Las Vegas Sun

May 5, 2024

Former Mayor Young announces his casino bid

Young, 78, who spoke to reporters via speaker telephone from his Detroit apartment, said he is chairman of a 16-person group aiming to win one of three city licenses to operate a casino.

His group, Paradise Valley LLC, is named after the black entertainment district that anchored the lower east side neighborhood where Young grew up until the Chrysler Freeway was built through it in the late 1950s.

"I believe that casinos can play a key part in helping to rebuild this city," Young said.

"I'm not saying that casinos alone can do that. But three casinos operating properly in this city could be a considerable building block for new employment ... It would increase city prominence as a destination point for conventions and other people."

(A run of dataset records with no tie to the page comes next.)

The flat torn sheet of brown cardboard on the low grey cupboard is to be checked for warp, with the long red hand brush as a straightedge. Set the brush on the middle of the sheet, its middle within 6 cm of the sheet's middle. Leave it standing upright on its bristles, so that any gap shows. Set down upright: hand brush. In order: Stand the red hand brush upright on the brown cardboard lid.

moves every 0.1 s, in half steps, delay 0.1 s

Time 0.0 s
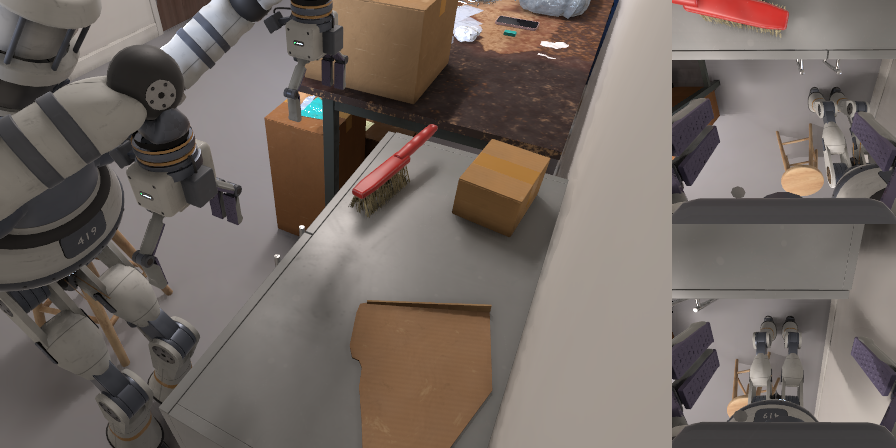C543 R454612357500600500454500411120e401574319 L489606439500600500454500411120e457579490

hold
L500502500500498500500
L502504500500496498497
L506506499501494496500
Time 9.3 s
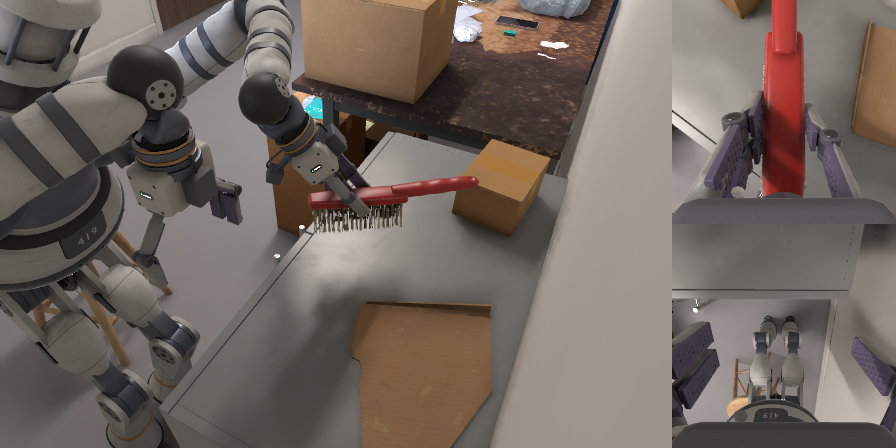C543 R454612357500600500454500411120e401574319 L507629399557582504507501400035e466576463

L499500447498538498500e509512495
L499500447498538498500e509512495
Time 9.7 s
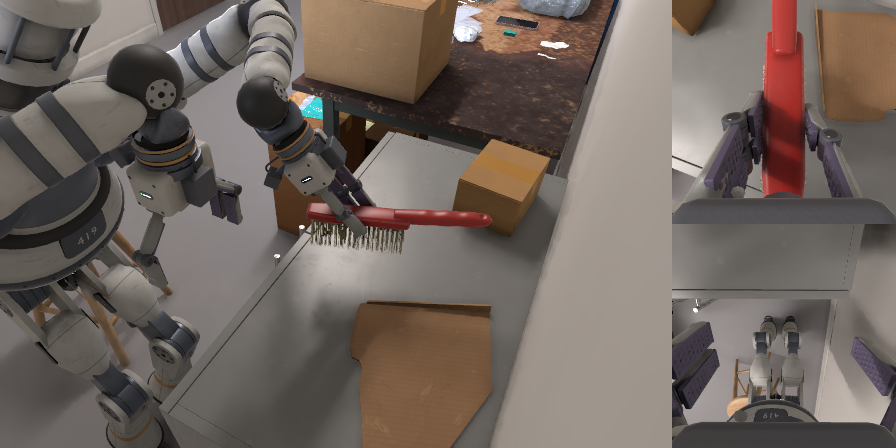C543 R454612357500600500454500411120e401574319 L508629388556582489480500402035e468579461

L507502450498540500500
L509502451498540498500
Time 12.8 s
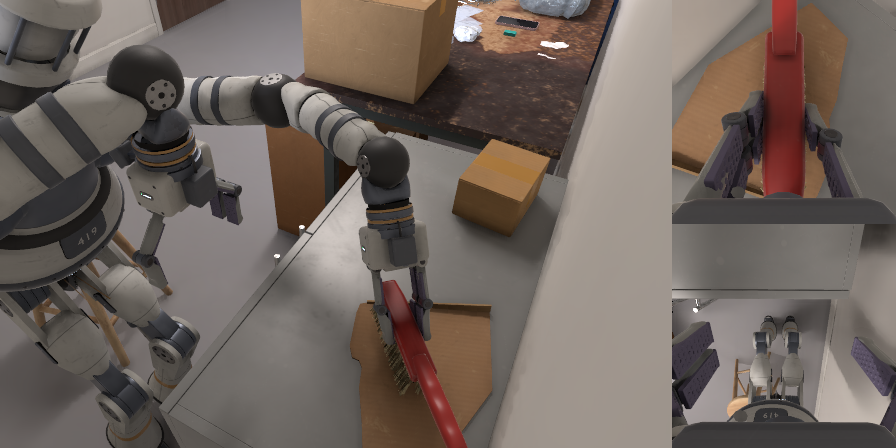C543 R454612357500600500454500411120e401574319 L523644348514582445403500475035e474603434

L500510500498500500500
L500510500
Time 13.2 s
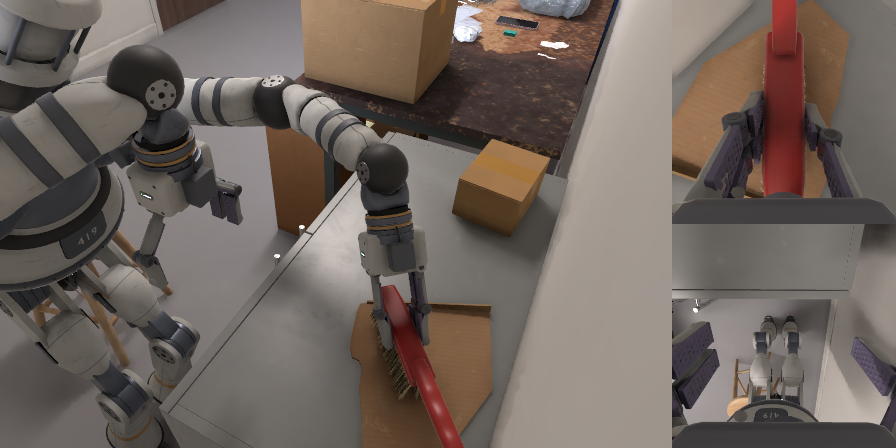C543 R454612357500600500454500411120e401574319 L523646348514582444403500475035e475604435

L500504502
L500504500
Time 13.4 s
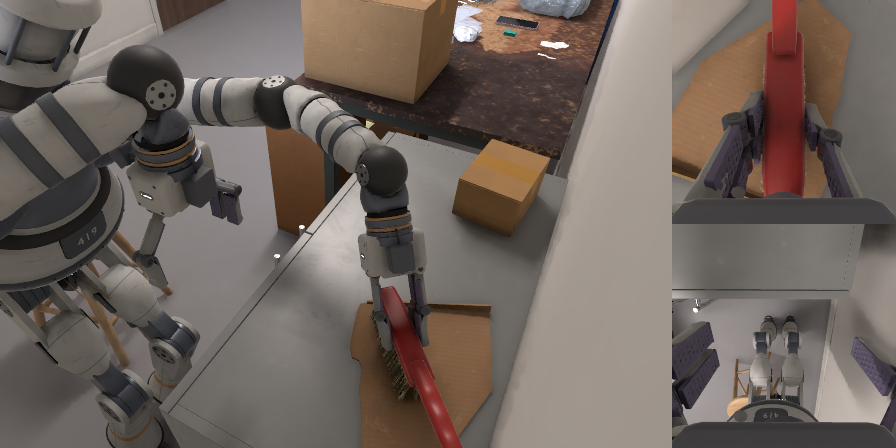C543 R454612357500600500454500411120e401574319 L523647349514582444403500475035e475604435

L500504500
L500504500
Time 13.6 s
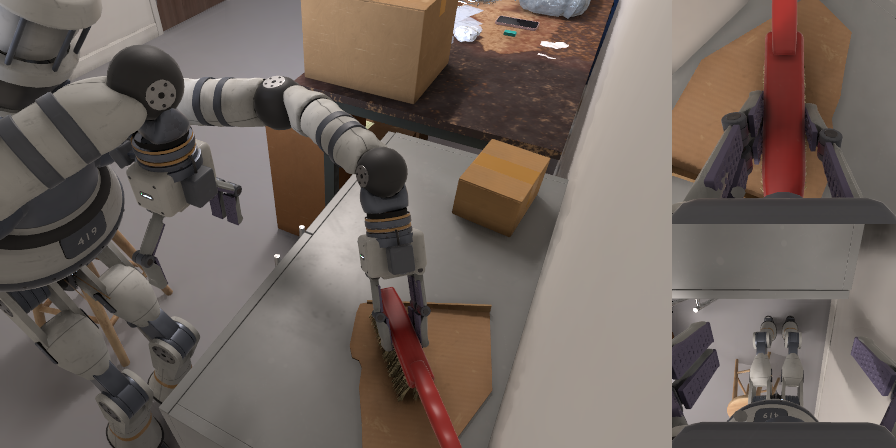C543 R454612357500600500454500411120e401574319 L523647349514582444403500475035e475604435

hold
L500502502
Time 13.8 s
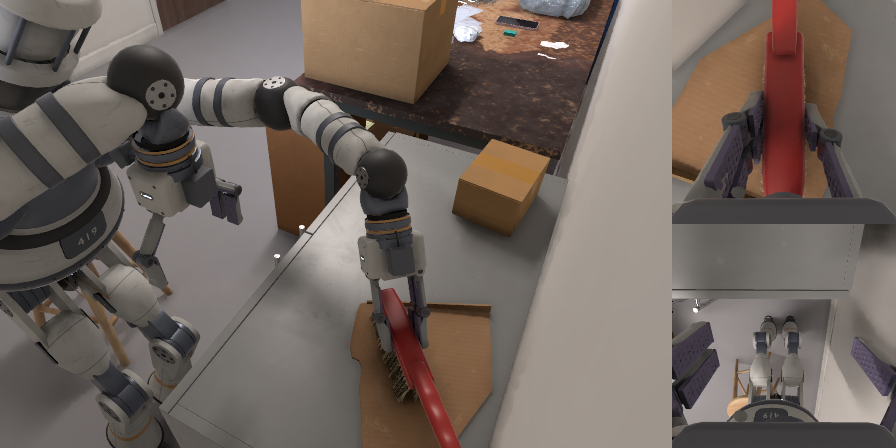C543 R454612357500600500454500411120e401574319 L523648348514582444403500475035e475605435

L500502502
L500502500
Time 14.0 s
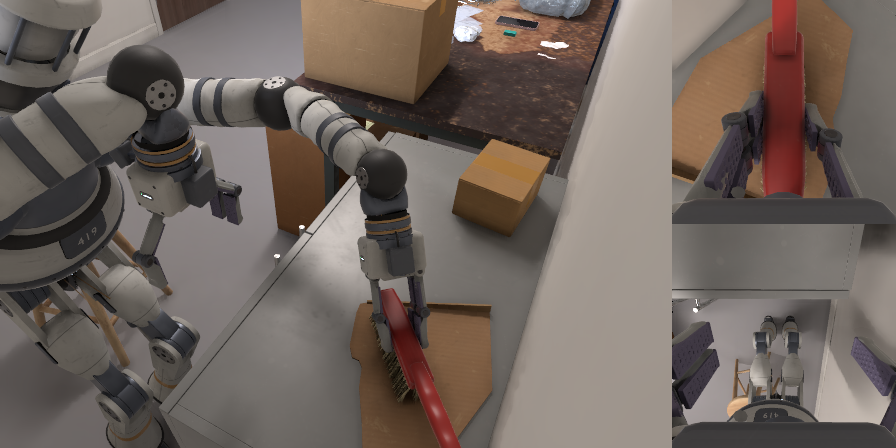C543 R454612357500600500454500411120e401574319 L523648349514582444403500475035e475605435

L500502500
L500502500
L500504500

The presence of Young, who served as mayor from 1973 to 1993 and was an advocate for casinos in Detroit during that time, means that at least eight developers are now vying for three casino licenses.

The law approved in November by Michigan voters specifically grants preference for two licenses to Greektown Casino LLC and Atwater Entertainment Inc. If that preference stands, as Young said it should, his group will compete against the rest for just one license.

But Young said his chances are as good if not better than other casino developers.

"I gather that public reaction ... has been very positive to this proposal," he said.

Young said his group is talking with casino operators in and outside Las Vegas about a partnership, but he declined to name the operators. He also said the group is evaluating several sites for a casino, but he would not say where.

The Sunday news conference marked Young's first public activity since he emerged earlier this month from what he described as a 21-day hospital stay. Young was treated for benign prostatic hypertrophy, which results from an increase in the number of cells or an enlargement of the prostate gland because of aging.

A Young spokesman said the mayor didn't appear in person because he wanted to show the casino is a group effort - three other Paradise members were present at the event - and because Young is still recovering from the hospital stay.

"I'm still recuperating," Young said. "I'm coming along pretty well."

Young said his Paradise group meets requirements he set because its membership is mostly from Detroit and mostly black - 85 percent black, he said.

Other group members include John Simpson, a Detroit attorney who is serving as group president; JoAnn Watson, former president of the Detroit chapter of the NAACP; Elliott Hall, a Ford Motor Co. vice-president; and Ford dealer Nathan Conyers, the brother of U.S. Rep. John Conyers, D-Detroit.

Young said the finances for the project will be put up by the casino operator they select as a partner.

Mayor Dennis Archer said Friday he was "not surprised at all" that Young was pursuing a casino license.

"What did surprise me is that he was not included with the presumptive investors," Archer said, referring to the Greektown and Atwater development groups.

Archer added that Young "comes in on the same equal footing" as other developers.